Fedora 14 with the Linux 2.6.35 kernel did exhibit stronger relative performance in some test profiles when running above two cores, but in other test profiles, there was no difference. When looking at the impact of Hyper Threading, the OpenSolaris-based OpenIndiana did better with Hyper Threading enabled compared to the other three operating systems, but in some tests (NPB) all four operating systems were actually impaired by this Intel technology. The only other odd finding with these results was how PC-BSD/FreeBSD had not scaled as well as the other operating systems when using three and four cores, but with two and six cores, it matched the other operating systems.
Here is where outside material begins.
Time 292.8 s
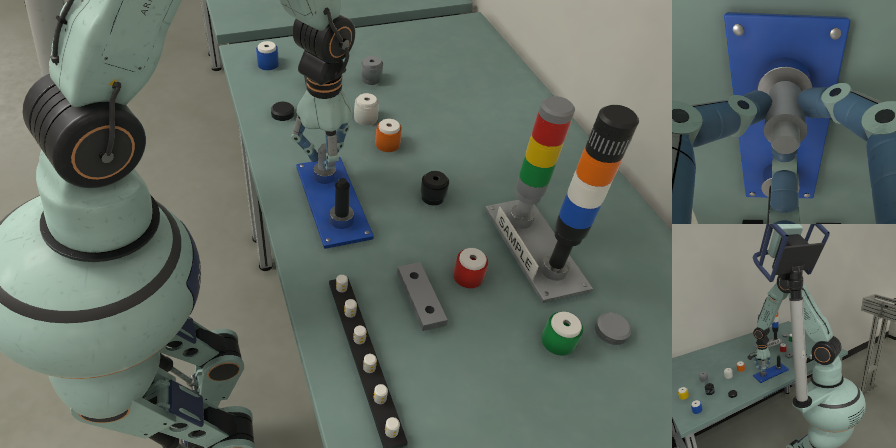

For those wanting to see how the performance breaks down overall, here is the OpenBenchmarking.org-generated overview showing the geometric mean of all the tests that were part of the test queue.

As the results up to now have been normalized against their single core values, for those wondering what operating system had the best performance overall rather than just scaling the best, it was Fedora 14. Via OpenBenchmarking.org it was also just a matter of a few clicks to take all of the test results, transpose the comparison to compare the operating systems rather than core count, group the values by operating system, and then generate a graph showing the harmonic mean.

Fedora 14 was distinguishably different from the rest while CentOS 5.5 and PC-BSD 8.1 were close while OpenIndiana b148 was a bit further out. OpenBenchmarking.org will launch at the Southern California Linux Expo with Phoronix Test Suite 3.0, after which you are able to examine and further manipulate this data-set (and any other data) yourself.